To gently summarize my yoga experience the second time around, from an unenthusiastic first day to a dedicated present day, yoga has transformed both my mind and body. My evolution was slow but steady and required commitment and patience. Comfortably pushing myself without expectation, my view of yoga changed, and I started to understand why many people make it a lifestyle. Presence of mind for the present moment isn’t easily achieved, especially when confronted with a challenge. Devoting a certain amount of time to a different video every day became something I looked forward to, embracing the sweet equilibrium of test and triumph. In a time where anxieties are high, yoga helped tame the disquiet. When all of our plans went amok and I felt overwhelmed, I took to my mat in the morning and saw my priorities a bit more clearly. Other advantages of my new fondness for yoga came in the forms of being more physically fit than I have been in years and finally accepting and coming to peace with my body.

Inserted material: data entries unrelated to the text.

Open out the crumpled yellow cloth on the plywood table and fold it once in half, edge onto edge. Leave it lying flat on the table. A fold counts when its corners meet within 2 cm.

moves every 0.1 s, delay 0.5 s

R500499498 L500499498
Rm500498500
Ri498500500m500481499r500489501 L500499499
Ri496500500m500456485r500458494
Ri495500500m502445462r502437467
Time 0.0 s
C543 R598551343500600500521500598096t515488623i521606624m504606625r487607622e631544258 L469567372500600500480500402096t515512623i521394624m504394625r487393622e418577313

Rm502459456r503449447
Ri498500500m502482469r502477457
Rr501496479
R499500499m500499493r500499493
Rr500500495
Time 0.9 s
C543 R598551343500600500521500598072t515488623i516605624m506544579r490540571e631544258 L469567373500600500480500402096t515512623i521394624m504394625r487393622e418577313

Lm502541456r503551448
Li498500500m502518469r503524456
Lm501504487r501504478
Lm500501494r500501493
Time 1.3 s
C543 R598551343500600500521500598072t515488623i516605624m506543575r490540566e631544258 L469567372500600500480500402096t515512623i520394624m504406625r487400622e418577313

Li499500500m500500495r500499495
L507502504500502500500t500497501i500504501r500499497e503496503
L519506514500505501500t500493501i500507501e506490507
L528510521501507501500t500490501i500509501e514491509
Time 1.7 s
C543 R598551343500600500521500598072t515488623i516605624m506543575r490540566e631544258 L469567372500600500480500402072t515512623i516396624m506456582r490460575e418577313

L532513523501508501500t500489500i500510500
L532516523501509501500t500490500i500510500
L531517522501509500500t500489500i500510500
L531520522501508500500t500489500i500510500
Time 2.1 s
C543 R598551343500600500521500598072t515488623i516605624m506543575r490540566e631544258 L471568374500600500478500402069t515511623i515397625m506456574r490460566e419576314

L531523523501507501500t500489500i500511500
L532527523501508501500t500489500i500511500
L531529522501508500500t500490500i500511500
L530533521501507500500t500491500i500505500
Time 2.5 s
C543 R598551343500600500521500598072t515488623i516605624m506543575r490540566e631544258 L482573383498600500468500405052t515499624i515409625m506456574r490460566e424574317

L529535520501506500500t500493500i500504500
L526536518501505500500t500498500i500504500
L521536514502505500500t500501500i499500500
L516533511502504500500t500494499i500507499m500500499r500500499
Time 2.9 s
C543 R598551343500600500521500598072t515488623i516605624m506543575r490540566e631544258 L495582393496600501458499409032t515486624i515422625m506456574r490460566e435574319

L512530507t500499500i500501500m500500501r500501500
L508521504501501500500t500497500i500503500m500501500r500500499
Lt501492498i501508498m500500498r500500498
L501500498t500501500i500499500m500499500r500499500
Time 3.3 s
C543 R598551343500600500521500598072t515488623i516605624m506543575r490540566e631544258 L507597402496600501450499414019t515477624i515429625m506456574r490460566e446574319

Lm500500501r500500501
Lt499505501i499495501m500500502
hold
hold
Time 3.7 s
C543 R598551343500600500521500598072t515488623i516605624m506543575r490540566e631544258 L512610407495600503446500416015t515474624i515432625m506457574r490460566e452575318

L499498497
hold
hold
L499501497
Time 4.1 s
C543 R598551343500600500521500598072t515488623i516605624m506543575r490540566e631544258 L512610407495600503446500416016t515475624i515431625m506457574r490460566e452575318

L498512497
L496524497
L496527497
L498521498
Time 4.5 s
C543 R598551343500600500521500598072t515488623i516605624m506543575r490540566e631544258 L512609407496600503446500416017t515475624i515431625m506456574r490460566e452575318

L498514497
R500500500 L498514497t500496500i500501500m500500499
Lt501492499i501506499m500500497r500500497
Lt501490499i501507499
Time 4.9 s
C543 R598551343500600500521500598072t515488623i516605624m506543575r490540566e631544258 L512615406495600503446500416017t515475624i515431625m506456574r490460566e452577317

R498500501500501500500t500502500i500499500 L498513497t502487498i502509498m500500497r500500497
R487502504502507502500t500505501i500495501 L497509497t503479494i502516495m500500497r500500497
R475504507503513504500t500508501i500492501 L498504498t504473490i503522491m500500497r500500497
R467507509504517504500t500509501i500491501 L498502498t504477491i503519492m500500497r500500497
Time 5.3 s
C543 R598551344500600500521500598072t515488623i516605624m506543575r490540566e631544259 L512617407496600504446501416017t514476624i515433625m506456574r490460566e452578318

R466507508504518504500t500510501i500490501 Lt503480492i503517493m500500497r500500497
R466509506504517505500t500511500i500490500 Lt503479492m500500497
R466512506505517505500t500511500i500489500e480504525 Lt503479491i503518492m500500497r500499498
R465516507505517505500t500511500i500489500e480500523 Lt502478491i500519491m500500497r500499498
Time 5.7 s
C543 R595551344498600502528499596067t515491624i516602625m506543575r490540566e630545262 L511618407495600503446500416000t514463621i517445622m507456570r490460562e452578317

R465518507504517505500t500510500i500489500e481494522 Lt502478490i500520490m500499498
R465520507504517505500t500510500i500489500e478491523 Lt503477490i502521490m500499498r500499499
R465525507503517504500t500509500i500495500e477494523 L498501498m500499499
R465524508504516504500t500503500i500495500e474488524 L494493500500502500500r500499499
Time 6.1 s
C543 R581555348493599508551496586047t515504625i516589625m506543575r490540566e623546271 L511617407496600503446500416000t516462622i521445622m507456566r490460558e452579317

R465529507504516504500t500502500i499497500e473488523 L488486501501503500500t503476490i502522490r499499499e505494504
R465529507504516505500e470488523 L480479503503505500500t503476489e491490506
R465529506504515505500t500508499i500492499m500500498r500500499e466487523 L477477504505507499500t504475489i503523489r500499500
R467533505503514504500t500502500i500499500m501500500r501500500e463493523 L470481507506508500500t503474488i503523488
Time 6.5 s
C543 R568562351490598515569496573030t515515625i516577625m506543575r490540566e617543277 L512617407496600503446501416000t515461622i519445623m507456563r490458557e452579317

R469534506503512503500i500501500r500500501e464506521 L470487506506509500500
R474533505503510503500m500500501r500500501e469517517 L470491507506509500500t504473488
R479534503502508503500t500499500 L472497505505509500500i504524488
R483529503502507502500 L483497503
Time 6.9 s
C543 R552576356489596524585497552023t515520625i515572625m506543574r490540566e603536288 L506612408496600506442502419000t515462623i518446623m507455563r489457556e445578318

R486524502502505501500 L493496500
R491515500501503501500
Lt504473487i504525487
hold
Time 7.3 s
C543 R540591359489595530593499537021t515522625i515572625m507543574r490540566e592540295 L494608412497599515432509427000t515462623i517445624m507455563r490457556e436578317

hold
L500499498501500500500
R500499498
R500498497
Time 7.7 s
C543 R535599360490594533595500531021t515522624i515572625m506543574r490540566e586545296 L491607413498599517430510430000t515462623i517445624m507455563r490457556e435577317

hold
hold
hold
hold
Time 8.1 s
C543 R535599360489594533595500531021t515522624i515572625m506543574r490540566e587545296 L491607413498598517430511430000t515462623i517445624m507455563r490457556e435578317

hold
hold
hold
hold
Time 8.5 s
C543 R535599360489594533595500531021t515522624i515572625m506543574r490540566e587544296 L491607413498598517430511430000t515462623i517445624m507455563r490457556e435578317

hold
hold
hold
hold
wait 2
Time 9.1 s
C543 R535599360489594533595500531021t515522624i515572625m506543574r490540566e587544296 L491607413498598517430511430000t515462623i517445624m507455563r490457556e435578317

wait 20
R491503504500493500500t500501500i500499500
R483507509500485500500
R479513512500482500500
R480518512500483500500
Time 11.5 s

Perhaps the first time around I was not willing to let myself go to the magical powers of pushing yourself to the limit in a small space using solely your own body and drive to create life-changing energy. I discovered that group classes were not for me, and perhaps will never be. In order for me to be less judgemental about myself, I need to be in a forgiving headspace, applicable to both during a yoga session and outside. Additionally, I went from being disoriented straight-up confused when listening to pose transitions from the instructor to knowing the poses in their Sanskrit names and effortlessly completing a ‘flow’. I have learned that consistency, in this case, is not key and to be kinder to myself during off days where my motivation is lacking. Above all, using internal language that is encouraging rather than criticizing, especially during a time where humanity is struggling on a global scale, was one of the most important lessons that I have taken from yoga. My pace, both in life and in yoga, is strictly mine, along with my progress. There is a saying which goes along the lines of ‘comparison is the theft of joy’, which always resonated with me, except now, yoga has been able to put that mantra into practice. By no means am I a Yogi or do I consider myself advanced in the practice (I still can’t do a headstand), but those are not my objectives. Maybe in the past I would strive to be the best, but currently I aim for what I can accomplish in the present. So while I gazed at the Sierras in the distance, who were longing to be trekked, I rolled out my mat on the balcony and continued on the humble path of my own personal journey.